Cold War (2018) dir. Paweł Pawlikowski Rated: R image: ©2018 Kino Świat

Cold War (2018)
dir. Paweł Pawlikowski
Rated: R
image: ©2018 Kino Świat

Cold War is my first experience with the work of director Paweł Pawlikowski. I need to see Ida, his film about a woman set to take her vows as a nun in early 1960s Poland, but I haven’t had time to catch up with it yet. After watching Cold War, I’ll be sure to make the time. His new picture is a painfully mournful tale of two star-crossed lovers whose own personalities and the realities of the world around them conspire to make the match an ill-advised one. Still, their passion burns bright, even when they are separated from each other for years.
 
Cold War is set in Poland over a period of a few decades during soviet rule of the country. Wiktor, a musical director for the state, is in search of talented singers for a program that will feature the rich folk-music tradition of the proletariat in his country. He discovers Zula – short for Zuzanna – and the two are drawn to each other almost immediately. We follow their tempestuous relationship throughout the 1950s and 60s as they work together and as they attempt to escape from behind the Iron Curtain.

Pawlikowski keeps his audience at arm’s length when it comes to the inner emotional state of his protagonists. We often don’t know exactly why they react to each other the way that they do, but perhaps neither do they. All they seem to know, on a fundamental level, is that they can’t live with each other, but living without each other is worse.
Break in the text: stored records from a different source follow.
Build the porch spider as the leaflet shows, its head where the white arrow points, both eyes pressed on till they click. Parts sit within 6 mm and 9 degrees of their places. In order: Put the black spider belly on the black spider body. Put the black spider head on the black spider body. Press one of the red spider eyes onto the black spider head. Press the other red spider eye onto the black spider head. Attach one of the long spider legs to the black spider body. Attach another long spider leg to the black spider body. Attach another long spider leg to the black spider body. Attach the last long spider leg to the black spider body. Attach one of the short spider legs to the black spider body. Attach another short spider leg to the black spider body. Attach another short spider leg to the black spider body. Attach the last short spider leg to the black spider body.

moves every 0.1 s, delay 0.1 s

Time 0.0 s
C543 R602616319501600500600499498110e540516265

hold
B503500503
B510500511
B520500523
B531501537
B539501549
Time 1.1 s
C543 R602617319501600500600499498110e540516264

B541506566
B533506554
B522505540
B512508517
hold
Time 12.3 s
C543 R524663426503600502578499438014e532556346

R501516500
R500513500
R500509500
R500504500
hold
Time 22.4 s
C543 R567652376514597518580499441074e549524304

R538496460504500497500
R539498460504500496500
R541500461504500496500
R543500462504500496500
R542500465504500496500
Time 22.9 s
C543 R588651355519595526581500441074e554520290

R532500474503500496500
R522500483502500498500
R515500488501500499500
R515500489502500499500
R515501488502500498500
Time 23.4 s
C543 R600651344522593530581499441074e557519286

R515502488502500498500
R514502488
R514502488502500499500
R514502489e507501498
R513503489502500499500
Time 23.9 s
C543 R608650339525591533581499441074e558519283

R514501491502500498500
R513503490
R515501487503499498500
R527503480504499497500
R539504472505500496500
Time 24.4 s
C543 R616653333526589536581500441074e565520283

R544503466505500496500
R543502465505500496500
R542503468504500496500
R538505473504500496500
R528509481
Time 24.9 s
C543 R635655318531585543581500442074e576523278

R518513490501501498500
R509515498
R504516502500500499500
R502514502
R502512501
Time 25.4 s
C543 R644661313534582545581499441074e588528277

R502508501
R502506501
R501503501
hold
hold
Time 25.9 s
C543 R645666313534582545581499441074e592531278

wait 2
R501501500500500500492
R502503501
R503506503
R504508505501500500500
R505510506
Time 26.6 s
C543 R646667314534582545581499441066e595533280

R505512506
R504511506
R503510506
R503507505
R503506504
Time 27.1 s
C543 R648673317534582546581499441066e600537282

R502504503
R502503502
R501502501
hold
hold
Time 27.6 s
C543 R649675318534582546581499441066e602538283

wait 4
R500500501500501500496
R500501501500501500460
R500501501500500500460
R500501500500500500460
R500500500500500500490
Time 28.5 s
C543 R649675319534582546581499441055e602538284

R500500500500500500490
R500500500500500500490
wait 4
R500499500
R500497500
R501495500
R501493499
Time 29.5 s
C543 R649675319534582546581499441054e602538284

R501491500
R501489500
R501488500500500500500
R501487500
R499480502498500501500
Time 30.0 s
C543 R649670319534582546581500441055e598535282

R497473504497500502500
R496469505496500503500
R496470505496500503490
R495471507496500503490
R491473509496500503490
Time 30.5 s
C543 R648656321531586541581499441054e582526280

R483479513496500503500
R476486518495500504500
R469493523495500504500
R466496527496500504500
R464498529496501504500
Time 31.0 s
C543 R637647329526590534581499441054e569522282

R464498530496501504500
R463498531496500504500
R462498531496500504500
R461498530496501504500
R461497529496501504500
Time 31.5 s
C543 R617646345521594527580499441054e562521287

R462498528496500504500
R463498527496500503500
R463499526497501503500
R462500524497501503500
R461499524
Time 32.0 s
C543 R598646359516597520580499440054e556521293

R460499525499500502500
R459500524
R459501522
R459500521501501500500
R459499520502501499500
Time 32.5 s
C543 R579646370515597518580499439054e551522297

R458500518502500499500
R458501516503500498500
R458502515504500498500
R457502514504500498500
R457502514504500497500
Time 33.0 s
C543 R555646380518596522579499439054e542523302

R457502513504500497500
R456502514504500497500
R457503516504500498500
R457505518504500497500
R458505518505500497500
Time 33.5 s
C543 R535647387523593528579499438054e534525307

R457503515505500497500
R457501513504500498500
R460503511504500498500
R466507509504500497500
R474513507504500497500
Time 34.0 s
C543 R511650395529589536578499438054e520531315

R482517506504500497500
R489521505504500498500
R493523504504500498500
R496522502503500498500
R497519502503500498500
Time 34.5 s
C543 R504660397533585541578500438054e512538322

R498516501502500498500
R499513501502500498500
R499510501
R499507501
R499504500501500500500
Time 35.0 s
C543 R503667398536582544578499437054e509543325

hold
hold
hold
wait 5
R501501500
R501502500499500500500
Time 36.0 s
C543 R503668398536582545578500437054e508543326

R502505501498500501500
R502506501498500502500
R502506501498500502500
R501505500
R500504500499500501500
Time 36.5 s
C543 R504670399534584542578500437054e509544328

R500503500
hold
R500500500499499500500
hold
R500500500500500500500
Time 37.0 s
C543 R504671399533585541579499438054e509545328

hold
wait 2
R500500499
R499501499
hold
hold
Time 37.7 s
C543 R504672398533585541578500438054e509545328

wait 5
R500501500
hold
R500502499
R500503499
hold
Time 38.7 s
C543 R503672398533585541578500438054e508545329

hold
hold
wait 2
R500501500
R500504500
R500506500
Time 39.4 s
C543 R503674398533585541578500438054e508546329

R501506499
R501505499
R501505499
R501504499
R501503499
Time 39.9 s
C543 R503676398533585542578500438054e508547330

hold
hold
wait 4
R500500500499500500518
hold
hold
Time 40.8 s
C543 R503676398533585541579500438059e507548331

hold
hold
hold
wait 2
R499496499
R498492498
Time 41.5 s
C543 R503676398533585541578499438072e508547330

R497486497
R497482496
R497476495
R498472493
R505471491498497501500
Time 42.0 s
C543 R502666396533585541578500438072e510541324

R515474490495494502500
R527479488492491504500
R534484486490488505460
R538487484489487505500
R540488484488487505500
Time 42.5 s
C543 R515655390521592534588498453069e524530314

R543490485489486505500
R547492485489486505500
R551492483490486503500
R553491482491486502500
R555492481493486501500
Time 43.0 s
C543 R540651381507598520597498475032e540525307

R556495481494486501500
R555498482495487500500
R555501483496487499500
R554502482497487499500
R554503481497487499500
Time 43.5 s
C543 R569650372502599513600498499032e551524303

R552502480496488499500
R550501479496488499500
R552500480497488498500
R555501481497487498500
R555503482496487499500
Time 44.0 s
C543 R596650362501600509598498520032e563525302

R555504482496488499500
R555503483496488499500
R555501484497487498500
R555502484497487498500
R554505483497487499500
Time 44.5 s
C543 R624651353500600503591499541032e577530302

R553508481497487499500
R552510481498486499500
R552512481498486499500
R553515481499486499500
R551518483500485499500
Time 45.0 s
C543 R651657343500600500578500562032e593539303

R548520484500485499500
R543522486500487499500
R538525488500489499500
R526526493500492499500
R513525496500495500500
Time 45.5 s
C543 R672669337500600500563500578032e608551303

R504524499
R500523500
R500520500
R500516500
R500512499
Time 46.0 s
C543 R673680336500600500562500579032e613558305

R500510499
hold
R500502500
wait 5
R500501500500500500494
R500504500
In addition to the beautiful simplicity of the story is Pawlikowski’s phenomenal visual style. Cinematographer Łukasz Żal shot the film in stark, gorgeous black-and-white photography. It’s evocative of photographs and movies created during the period in which the film is set. Likewise, Pawlikowski frames the picture in Academy ratio (4:3), like many films of that time. It adds to the authenticity of Cold War, but it also comments on the psychological state of the characters. They feel hemmed in by their circumstances, and the smaller, square framing correlates to this sentiment.

We’re in the midst of some great art dealing with the Cold War period right now. Two examples that come instantly to mind are the just concluded television series The Americans, and The Death of Stalin, a hilarious, biting satire about the power struggle that ensued at the Kremlin when the General Secretary of the Communist Party passed away. Add Cold War to the list. In addition to faithfully re-creating that time and place, it adds a very human element of two lovers who struggle, and often fail, to express their feelings for each other in constructive ways.